A Philadelphia doctor is voicing concerns about a serious health risk posed by a class of blood pressure medications known as ACE inhibitors.
These drugs, angiotensin converting enzyme (ACE) inhibitors, function by inhibiting constriction (and promoting dilation) of blood vessels, thereby lowering blood pressure. One serious side effect of these drugs is a condition known as “angioedema,” which is the swelling of the dermis, subcutaneous tissue, mucosal tissue, and submucosal tissue. Essentially, angioedema appears like a rapid onset rash or hives and can affect many areas of the body, including the head, neck, and extremities. But the condition can be very serious when it occurs in the mouth or on the toungue or larynx. If it results in cutting off air supply, it can be fatal. And unlike an allergic reaction, swelling from angioedema cannot be reversed by administration of antihistamines or other immune system drugs.

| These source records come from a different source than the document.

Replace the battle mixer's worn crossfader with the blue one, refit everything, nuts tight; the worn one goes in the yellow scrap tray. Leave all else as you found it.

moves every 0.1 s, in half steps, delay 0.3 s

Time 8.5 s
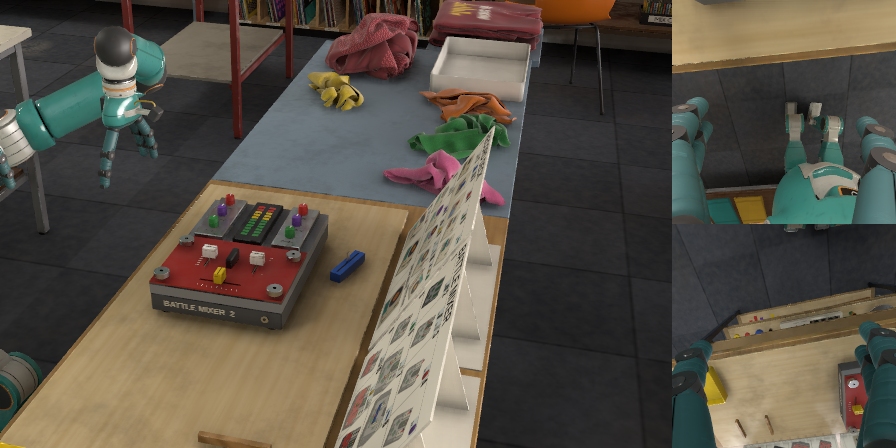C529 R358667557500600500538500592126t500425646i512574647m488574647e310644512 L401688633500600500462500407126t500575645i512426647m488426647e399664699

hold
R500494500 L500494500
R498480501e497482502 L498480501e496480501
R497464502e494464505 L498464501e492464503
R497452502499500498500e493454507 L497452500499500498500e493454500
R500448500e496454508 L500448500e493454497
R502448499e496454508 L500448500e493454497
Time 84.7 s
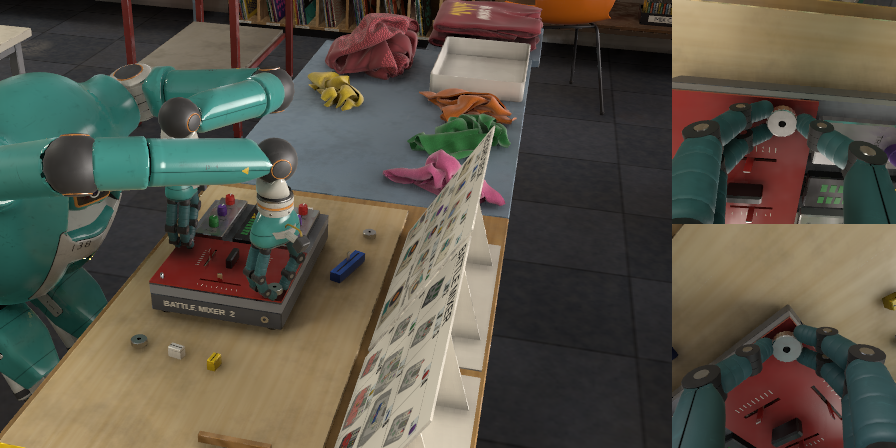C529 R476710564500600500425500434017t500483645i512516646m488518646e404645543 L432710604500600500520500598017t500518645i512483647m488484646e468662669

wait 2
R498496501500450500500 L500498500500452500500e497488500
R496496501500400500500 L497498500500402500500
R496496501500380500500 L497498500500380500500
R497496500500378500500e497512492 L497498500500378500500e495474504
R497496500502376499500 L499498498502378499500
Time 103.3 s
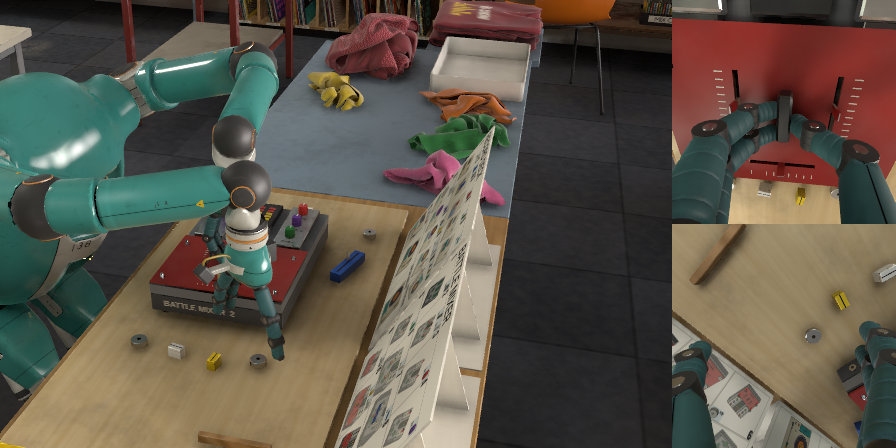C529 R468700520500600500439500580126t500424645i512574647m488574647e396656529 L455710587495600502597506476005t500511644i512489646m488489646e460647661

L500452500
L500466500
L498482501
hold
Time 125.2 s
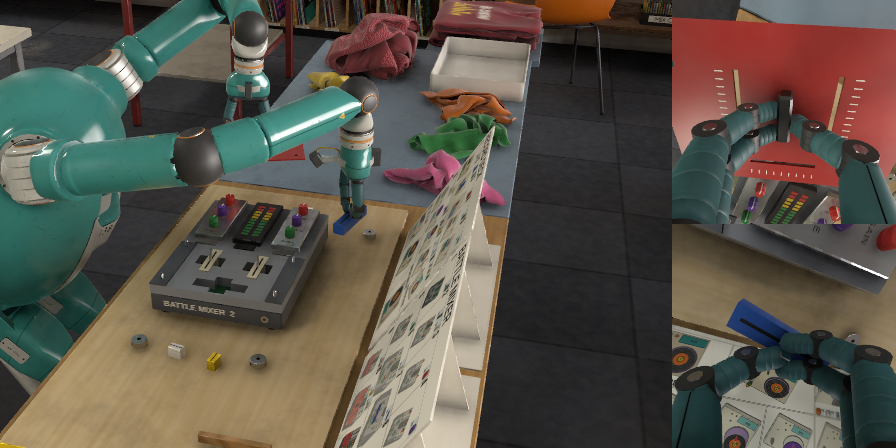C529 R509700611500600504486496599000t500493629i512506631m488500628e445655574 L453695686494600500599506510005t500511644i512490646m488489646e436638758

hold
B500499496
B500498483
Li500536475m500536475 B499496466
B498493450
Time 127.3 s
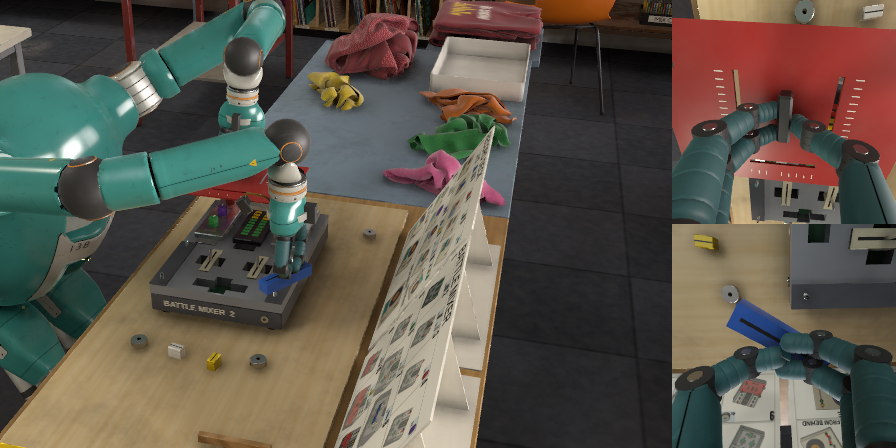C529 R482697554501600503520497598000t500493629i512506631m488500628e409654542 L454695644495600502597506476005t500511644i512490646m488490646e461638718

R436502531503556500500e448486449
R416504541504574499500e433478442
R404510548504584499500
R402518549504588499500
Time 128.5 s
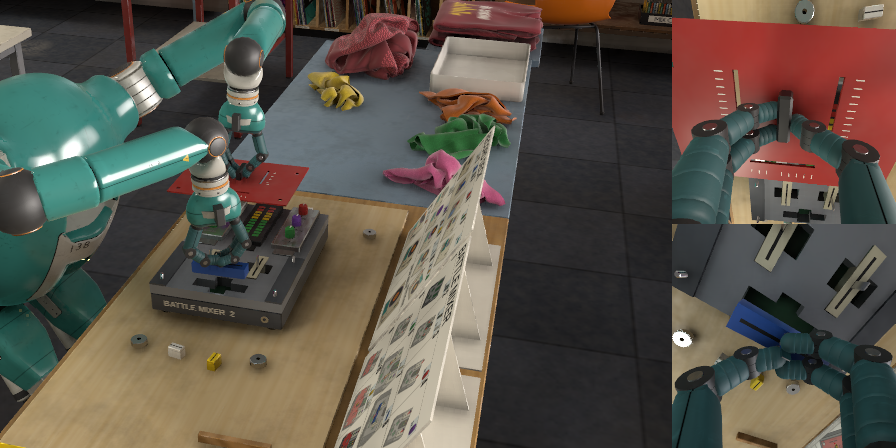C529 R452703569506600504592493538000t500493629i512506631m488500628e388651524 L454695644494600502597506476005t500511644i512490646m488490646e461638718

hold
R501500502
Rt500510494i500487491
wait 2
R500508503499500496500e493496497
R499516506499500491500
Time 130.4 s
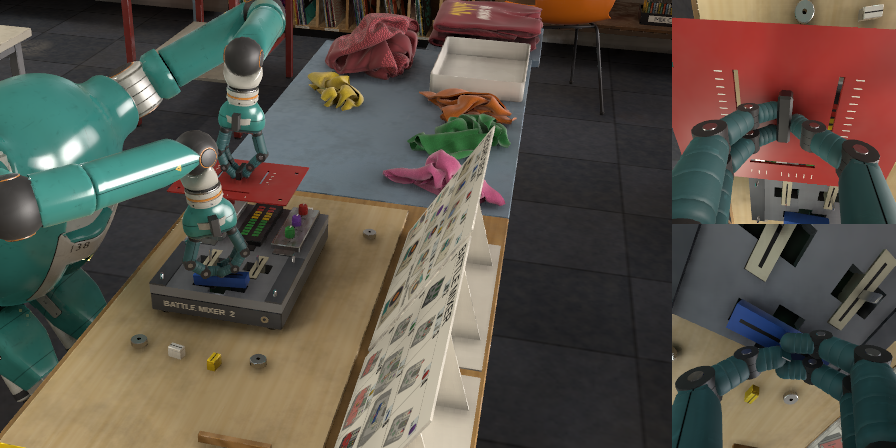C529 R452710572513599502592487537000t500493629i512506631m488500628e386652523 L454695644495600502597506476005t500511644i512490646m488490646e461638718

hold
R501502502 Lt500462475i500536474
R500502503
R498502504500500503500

Dr. James R. Roberts, director of emergency medicine at Mercy Philadelphia Hospital and Mercy Fitzgerald Hospital, is seeing an increasing number of incidents of ACE inhibitor related angioedema and is calling for a black box warning on the product labeling. Angioedema is a recognized side effect, and at least one other doctor has petitioned the FDA (in 2002) for a black box mandate. The FDA rejected that request.
According to Dr. Roberts’ recently published letter in the American Journal of Cardiology, “The incidence and potential for [complications] is not appreciated by the public, or by many physicians.”
Dr. Roberts’ observations appear to be backed up by recent data showing roughly a doubling in hospitalizations for swelling due to ACE inhibitors from 2000 to 2009. And the data appear to show an even heightened risk for African-American patients.